There's a girl here with sideburns. I gave her your number, you can thank me later.
New moon trailer came on. Theater booed. I love these people.
i should start naming my morning wood
great idea but wrong number
Was awful. Wedding photos taken by a river with used syringes floating past. Had to ask the bride to put down a can of rum to have her photo taken.
I am trying to think of a way to tell him about thanksgiving and the following weekend in a way that makes me sound funny and exciting and not like an alcoholic
Every time I drink before 5 somebody's pet dies
Stop drinking before 5
Easier said than done
We tried lying really still and being really quiet so that he wouldn't notice us before he left the room. Forgot about the glow in the dark condom.

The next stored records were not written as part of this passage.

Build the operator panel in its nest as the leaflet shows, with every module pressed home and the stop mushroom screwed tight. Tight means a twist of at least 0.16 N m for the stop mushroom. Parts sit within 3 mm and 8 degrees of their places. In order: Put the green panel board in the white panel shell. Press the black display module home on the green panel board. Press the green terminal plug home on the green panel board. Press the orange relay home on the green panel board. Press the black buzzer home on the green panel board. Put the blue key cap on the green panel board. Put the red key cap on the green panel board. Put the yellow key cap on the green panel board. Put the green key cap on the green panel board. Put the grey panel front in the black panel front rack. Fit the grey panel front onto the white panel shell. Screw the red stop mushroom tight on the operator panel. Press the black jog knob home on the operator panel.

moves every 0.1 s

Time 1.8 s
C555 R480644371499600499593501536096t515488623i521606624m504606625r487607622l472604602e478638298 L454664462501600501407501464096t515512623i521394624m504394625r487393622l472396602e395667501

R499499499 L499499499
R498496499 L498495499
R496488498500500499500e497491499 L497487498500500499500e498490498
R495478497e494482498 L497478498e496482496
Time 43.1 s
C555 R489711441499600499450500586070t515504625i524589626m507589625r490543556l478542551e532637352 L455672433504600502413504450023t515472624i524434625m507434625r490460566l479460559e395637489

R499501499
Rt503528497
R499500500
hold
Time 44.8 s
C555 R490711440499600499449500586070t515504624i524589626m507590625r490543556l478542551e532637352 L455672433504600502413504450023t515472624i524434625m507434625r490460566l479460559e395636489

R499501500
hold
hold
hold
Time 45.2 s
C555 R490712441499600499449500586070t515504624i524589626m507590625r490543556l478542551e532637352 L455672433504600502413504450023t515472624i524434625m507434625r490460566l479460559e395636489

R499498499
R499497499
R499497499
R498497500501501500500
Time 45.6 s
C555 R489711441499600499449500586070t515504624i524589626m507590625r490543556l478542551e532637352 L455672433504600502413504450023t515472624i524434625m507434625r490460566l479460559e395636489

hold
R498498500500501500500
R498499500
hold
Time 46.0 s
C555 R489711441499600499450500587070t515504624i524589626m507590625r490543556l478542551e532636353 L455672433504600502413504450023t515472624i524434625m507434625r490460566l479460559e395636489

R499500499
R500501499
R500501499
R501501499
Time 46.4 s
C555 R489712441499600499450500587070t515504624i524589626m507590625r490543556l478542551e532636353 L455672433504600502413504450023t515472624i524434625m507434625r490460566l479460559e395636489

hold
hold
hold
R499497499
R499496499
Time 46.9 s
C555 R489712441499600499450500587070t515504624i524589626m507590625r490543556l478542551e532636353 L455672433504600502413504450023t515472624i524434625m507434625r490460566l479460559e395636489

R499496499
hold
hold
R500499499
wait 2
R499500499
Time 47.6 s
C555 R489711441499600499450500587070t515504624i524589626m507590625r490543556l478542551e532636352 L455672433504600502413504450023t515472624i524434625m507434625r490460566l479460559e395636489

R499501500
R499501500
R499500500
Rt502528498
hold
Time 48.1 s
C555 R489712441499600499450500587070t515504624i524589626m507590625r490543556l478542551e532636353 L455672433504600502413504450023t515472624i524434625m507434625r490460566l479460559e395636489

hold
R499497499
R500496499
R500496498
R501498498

What's the standard Christmas present for six months of booty calls?
Mobile recharge?
We are buying drugs from a guy with a Jesus fish on his dodge caravan.
It'll be a romanticized airport meeting until I'm judged for sitting on his face in the terminal
I'm so excited for post-beer fest chipotle. It will be better than scared shitless pre-go karting chipotle.
I cannot be with a girl who won't let me come home on my lunch break, eat spicy ranch and watch Breaking Bad without pants on. #lesbianproblems
I mean you can one up her. Instead of ruining friendships you can ruin marriages.
He asked me while we were fishing why the passion was gone when we have sex. It's official...I am the dude in this relationship.